Hornblower clenched his fists again, boiling with exasperation at the thought. It was he who would be held responsible for any disaster, who would have to sustain the contempt or the pity—either alternative horrible to contemplate—of his brother captains. He yearned and hungered for men, more passionately than ever a miser desired gold, or a lover his mistress. And now he had no more chance of finding any. Gerard’s raid upon St. Ives and Redruth had been his last effort; he knew that he had been fortunate to get as many as fifty men from there. There would be no chance of obtaining any from the convoy. Government transports to Lisbon, government Storeships to Port Mahon, East India Company’s ships—he could not take a man from any of those. He felt like a man in a cage.

He went across to his desk again and took out his private duplicate of the ship’s watch bill, which he and Bush had sat up through most of the night to draw up.
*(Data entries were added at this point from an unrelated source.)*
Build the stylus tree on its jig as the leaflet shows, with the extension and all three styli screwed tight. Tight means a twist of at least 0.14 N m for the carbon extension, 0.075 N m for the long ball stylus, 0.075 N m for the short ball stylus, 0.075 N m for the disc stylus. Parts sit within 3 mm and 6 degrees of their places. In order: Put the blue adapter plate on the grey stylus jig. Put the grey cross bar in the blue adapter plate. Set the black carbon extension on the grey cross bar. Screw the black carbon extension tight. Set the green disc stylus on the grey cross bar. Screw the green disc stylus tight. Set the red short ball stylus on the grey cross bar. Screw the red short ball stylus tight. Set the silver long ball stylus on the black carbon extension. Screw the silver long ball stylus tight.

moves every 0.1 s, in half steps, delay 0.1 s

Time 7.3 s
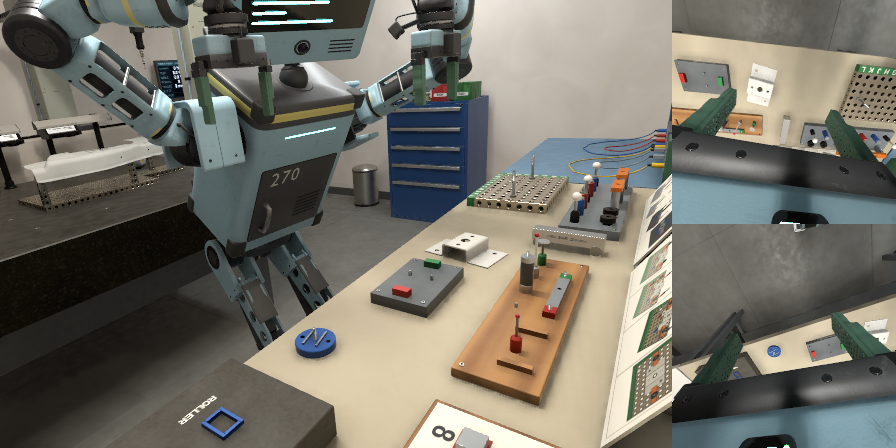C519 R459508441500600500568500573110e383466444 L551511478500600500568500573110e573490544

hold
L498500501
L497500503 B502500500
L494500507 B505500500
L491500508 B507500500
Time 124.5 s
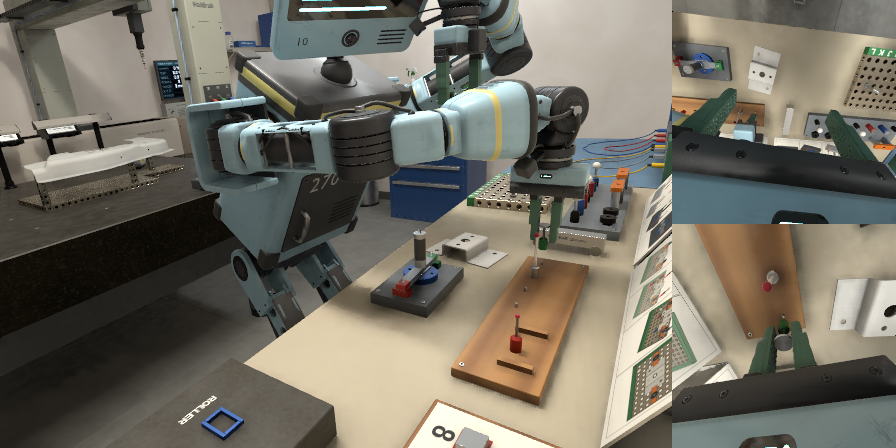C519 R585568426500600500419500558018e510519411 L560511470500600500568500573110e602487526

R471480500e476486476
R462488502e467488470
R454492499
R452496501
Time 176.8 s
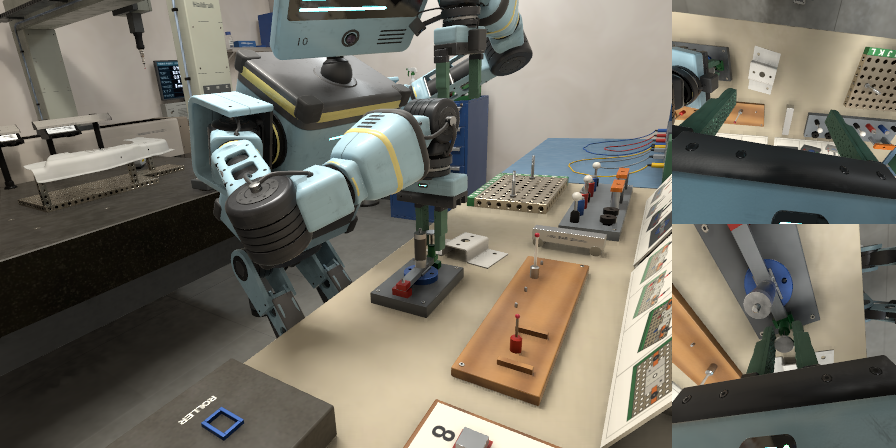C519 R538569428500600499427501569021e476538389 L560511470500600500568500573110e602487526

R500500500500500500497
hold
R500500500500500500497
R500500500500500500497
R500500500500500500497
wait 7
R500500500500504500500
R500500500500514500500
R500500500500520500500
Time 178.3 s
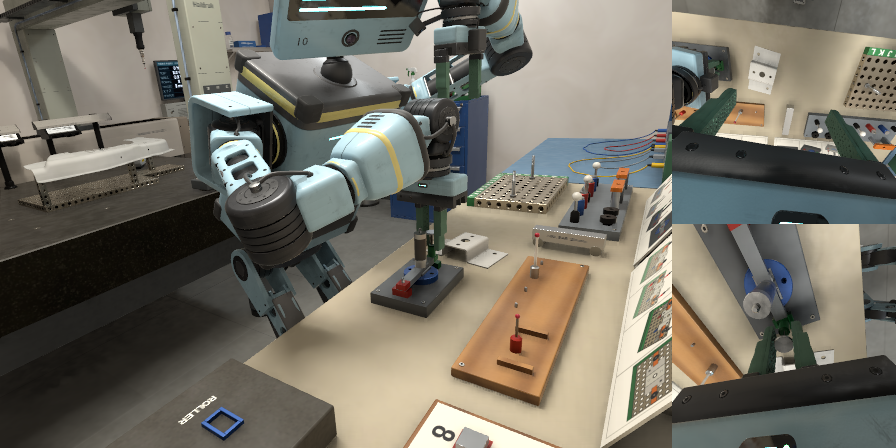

It was largely upon that watch bill that the efficiency of the ship would depend in her short-handed condition; the trained men had to be distributed evenly over every strategic point, with just the right proportion of landsmen to facilitate training, and yet not to impede the working of the ship. Foretop, maintop, and mizzen top; forecastle and afterguard; every man had to be assigned a duty, so that whatever evolution out of the thousand possible was being carried out, in fair weather or foul, in daylight or darkness, he would go to his position without confusion or waste of time knowing exactly what he had to do. He had to have his place at the guns allotted him under the command of the officer of his division.

Hornblower looked through the watch bill again. It was satisfactory as far as it went. It had a kind of cardcastle stability—adequate enough at first sight, but incapable of standing any strain or alteration. Casualties or disease would bring the whole thing down in ruins. He flung the watch bill down as he remembered that, if the cruise were a healthy one, he might expect one death every ten days from accident or natural causes without regard to hostile action. Fortunately it was the unseasoned men who were the more likely to die.

Hornblower cocked his ear at the din on the main deck. The hoarse orders, the pipes of the boatswain’s mates, and the stamp-and-go of many feet told him that they were heaving up the longboat from overside. A strange squeaking, unlike that of the sheaves in the blocks, which had reached him for some time and which he had been unable to identify so far, he suddenly realised was the noise of the various families of pigs—captain’s stores and wardroom stores—at last come on board. He heard a sheep bleating and then a cock crowing to the accompaniment of a roar of laughter. He had brought no cock along with his hens; it must belong to someone in the wardroom or the midshipmen’s berth.